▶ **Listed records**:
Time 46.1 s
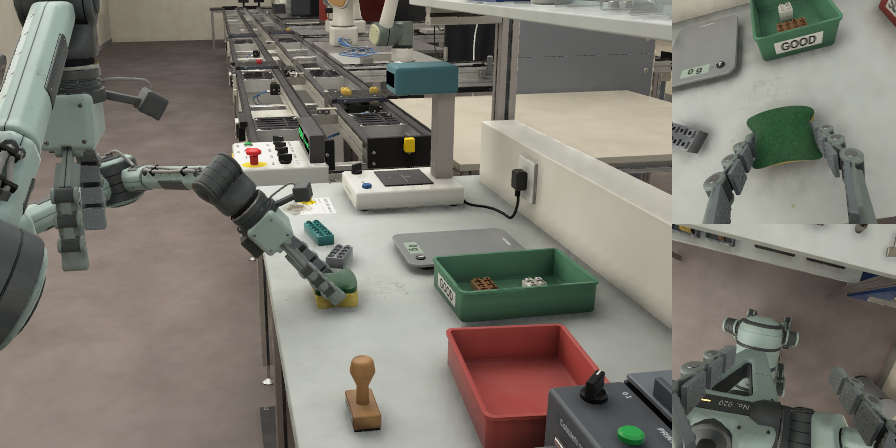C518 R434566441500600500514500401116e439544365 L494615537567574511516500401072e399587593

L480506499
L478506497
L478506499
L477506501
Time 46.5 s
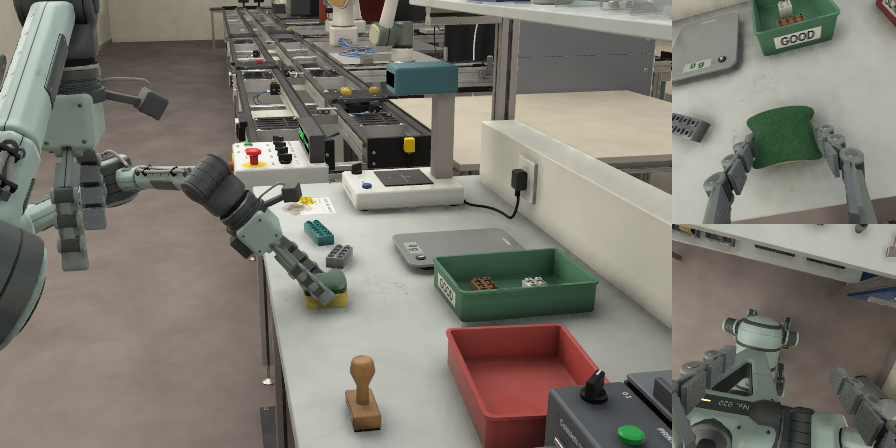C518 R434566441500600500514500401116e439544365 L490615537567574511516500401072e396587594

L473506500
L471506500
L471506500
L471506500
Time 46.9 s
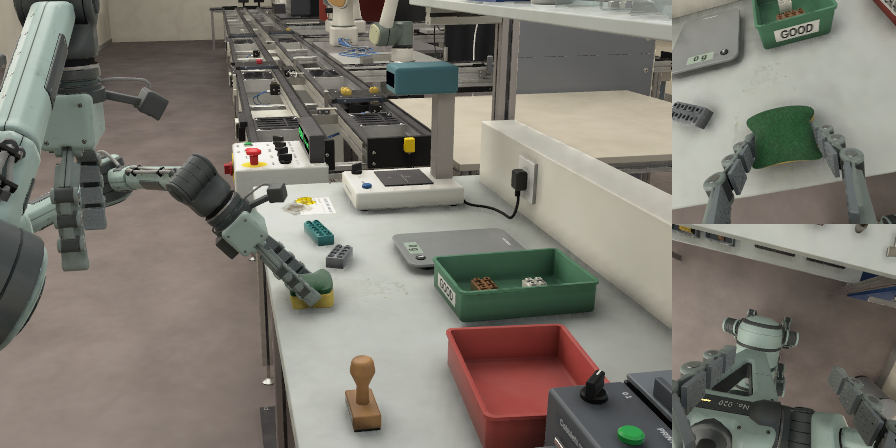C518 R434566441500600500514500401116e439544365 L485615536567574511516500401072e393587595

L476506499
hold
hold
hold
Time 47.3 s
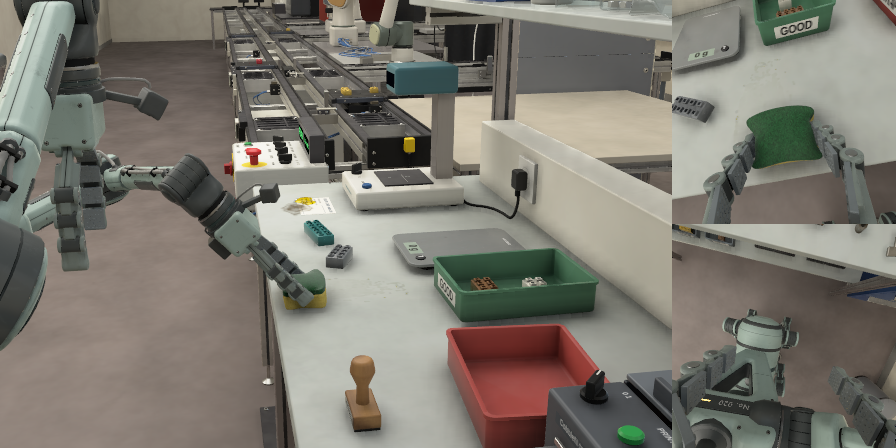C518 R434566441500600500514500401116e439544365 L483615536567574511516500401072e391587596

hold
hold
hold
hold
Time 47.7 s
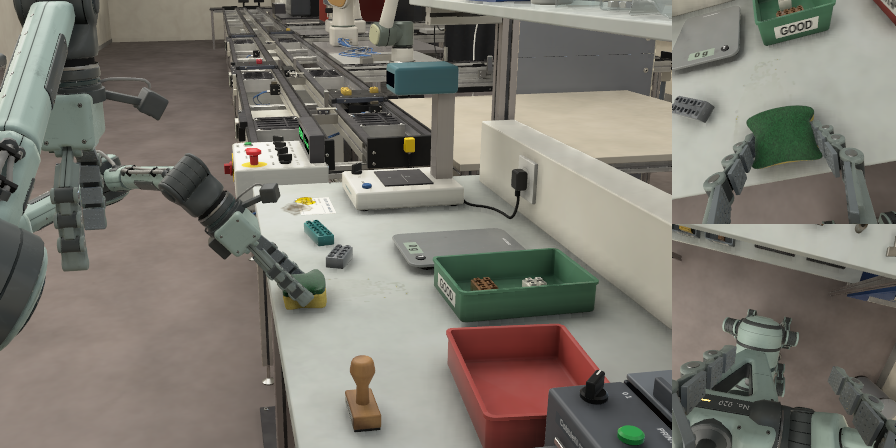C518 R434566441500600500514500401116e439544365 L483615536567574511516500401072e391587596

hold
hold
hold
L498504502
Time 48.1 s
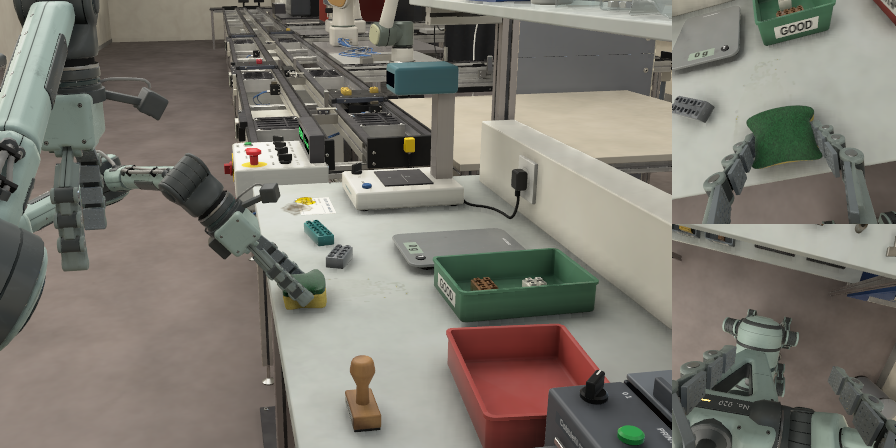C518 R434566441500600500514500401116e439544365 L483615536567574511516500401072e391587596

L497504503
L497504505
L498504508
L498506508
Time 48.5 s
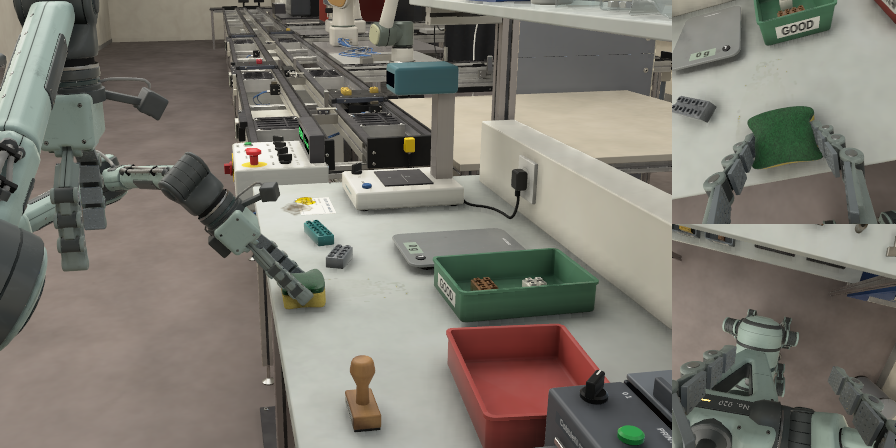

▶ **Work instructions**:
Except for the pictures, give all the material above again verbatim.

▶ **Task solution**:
Time 46.1 s
C518 R434566441500600500514500401116e439544365 L494615537567574511516500401072e399587593

L480506499
L478506497
L478506499
L477506501
Time 46.5 s
C518 R434566441500600500514500401116e439544365 L490615537567574511516500401072e396587594

L473506500
L471506500
L471506500
L471506500
Time 46.9 s
C518 R434566441500600500514500401116e439544365 L485615536567574511516500401072e393587595

L476506499
hold
hold
hold
Time 47.3 s
C518 R434566441500600500514500401116e439544365 L483615536567574511516500401072e391587596

hold
hold
hold
hold
Time 47.7 s
C518 R434566441500600500514500401116e439544365 L483615536567574511516500401072e391587596

hold
hold
hold
L498504502
Time 48.1 s
C518 R434566441500600500514500401116e439544365 L483615536567574511516500401072e391587596

L497504503
L497504505
L498504508
L498506508
Time 48.5 s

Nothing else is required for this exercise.